/
Terminologie

Terminologie

DNA. Drager van overerfbare eigenschappen. Bevat genen die coderen voor specifieke eiwitten of enzymen.

DNA analyse of sequentie analyse. Methode waarbij de nucleotidevolgorde van het DNA bepaald wordt. Vervolgens kan dan de specifiek nucleotidevolgorde (de sequentie) van een gen opgehelderd worden en kunnen sequenties van genen met elkaar vergeleken worden.

Chromosoom. Bestaat uit een enkele DNA streng. Alle planten hebben tenminste 1 set chromosomen; dat is (het aantal dat in de geslachtscellen aangetroffen wordt=N) x 2. Ze worden ook wel diploïd (2N) genoemd.

Code. De informatie die nodig is om eiwitten aan te maken ligt opgeslagen in een bepaalde code. Deze zogenaamde genetische code bestaat uit een specifieke nucleotide volgorde.

Eiwit. Een eiwit wordt door de cel gemaakt op basis van de informatie die aanwezig is in de RNA moleculen. Eiwitten functioneren als enzymen (zorgen voor omzetten van bepaalde stoffen die aanwezig zijn in de cel) of als structurele eiwitten (bv. om cellen een bepaalde ruimtelijke vorm te geven).

Gen. Gedeelte van het DNA dat codeert voor een eiwit met een specifieke functie. Een gen kan actief zijn (er worden dan RNA moleculen en vervolgens eiwitten gevormd) of inactief (er wordt geen RNA gevormd). De veelal specifiek nucleotidevolgorde van een gen wordt de gen-sequentie genoemd.

Genoom. De complete hoeveelheid DNA dat zich bevind in de celkern van een individuele cel.

Marker. Een specifiek stuk van het DNA dat detecteerbaar is. Markers worden gebruikt om resultaten van bijvoorbeeld kruisingen te bepalen in het nageslacht. Een verzameling markers van een bepaald gewas functioneert als een soort vingerafdruk. Soms is een marker gekoppeld aan een bepaalde eigenschap. Een dergelijke marker wordt dan een QTL (Quantitative Trait Locus) genoemd. Als een marker wijst op de aanwezigheid van 1 specifiek nucleotide in een bepaalde gen-sequentie spreekt men van een SNP (Single Nucleotide Polymorphism).

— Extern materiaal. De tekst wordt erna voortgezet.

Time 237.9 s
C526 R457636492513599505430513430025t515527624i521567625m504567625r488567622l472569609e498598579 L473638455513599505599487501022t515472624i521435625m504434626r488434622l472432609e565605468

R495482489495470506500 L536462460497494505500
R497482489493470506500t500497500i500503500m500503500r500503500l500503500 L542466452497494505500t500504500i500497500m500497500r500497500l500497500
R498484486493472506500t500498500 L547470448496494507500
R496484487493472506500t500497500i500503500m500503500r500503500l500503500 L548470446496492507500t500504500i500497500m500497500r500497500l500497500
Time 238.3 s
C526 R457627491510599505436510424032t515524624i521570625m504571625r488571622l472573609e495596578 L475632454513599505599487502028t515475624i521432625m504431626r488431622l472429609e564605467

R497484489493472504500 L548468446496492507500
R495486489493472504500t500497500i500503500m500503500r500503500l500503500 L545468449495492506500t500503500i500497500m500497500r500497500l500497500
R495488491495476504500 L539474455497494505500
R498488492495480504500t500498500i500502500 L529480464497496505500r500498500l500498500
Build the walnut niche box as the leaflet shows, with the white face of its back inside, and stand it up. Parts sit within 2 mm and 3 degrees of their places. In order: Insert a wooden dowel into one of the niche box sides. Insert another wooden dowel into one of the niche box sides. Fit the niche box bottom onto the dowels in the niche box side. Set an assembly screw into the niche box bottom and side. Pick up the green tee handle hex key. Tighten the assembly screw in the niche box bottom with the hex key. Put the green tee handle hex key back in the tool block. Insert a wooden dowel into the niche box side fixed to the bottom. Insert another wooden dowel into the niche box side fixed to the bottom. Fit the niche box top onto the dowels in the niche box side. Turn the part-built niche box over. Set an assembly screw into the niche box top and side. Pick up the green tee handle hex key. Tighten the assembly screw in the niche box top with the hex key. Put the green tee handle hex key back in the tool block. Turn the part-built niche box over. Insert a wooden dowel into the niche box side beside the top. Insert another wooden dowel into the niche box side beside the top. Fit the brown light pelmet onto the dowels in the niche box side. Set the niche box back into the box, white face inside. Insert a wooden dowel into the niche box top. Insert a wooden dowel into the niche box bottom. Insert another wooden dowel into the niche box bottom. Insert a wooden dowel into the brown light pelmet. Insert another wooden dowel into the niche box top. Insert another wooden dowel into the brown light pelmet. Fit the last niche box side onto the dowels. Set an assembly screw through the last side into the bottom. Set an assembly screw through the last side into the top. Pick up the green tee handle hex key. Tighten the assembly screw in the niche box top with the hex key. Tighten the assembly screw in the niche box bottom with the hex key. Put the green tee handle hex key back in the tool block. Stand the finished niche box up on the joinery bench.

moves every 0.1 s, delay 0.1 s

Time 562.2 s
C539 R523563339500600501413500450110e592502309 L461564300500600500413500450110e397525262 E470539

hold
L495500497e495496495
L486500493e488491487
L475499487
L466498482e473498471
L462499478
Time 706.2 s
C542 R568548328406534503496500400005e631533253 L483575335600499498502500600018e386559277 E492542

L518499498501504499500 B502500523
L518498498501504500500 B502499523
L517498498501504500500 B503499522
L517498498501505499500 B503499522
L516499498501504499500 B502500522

Als het volgen van markers leidend is in veredelingsprogramma’s spreekt met van ‘Marker Assisted Breeding’.

Mutant. Een organisme behorend tot een soort of ras die een overerfbare verandering in het DNA heeft ondergaan. Mutaties kunnen spontaan ontstaan (zonder ingrijpen van de mens) maar kunnen ook geïnduceerd worden (door ingrijpen van de mens).

Nucleotide. DNA moleculen zijn opgebouwd uit nucleotiden. Er bestaan vier verschillende nucleotiden met de codes A, C, G en T. De volgorde van de nucleotiden in bijvoorbeeld een gen, wordt een gen sequentie genoemd. Deze volgorde is voor ieder gen uniek. Ook RNA moleculen bestaan uit nucleotiden.

Polyploïdie. Ontstaat vaak door abnormale celdeling, spontaan of geïnduceerd door specifieke chemicaliën, resulterend in aantallen chromosomen die afwijken van het normale aantal (diploïd = 2N: 1 set chromosomen van de vader, 1 van de moeder). Vaak kunnen planten met polyploïdie niet makkelijk meer gekruist worden met de oorspronkelijke, diploïde, ouders.

Promotor. Nucleotide sequentie op het DNA die bepaald wanneer een bijbehorend gen actief wordt.

Recombinatie. Tijdens de productie van geslachtscellen vind vindt er een herschikking plaats tussen genen van verschillende chromosomen. Het nageslacht heeft daarmee een andere combinatie van genen dan elk van de beide ouders.

RNA. Dragers van de code op basis waarvan eiwitten geproduceerd worden. RNA moleculen worden aangemaakt zodra een bepaald gen actief wordt.

Trait. Specifieke goed omschreven eigenschap.

Transcriptie. Proces waarbij de code van het DNA omgezet wordt in RNA moleculen met precies diezelfde code. De code wordt als het ware gekopieerd/overgeschreven. Op basis van deze code worden de eiwitten gesynthetiseerd.

Translatie. Proces waarbij de code van het RNA molecuul gebruikt wordt om eiwitten te synthetiseren. De code wordt als het ware vertaald naar een eiwit.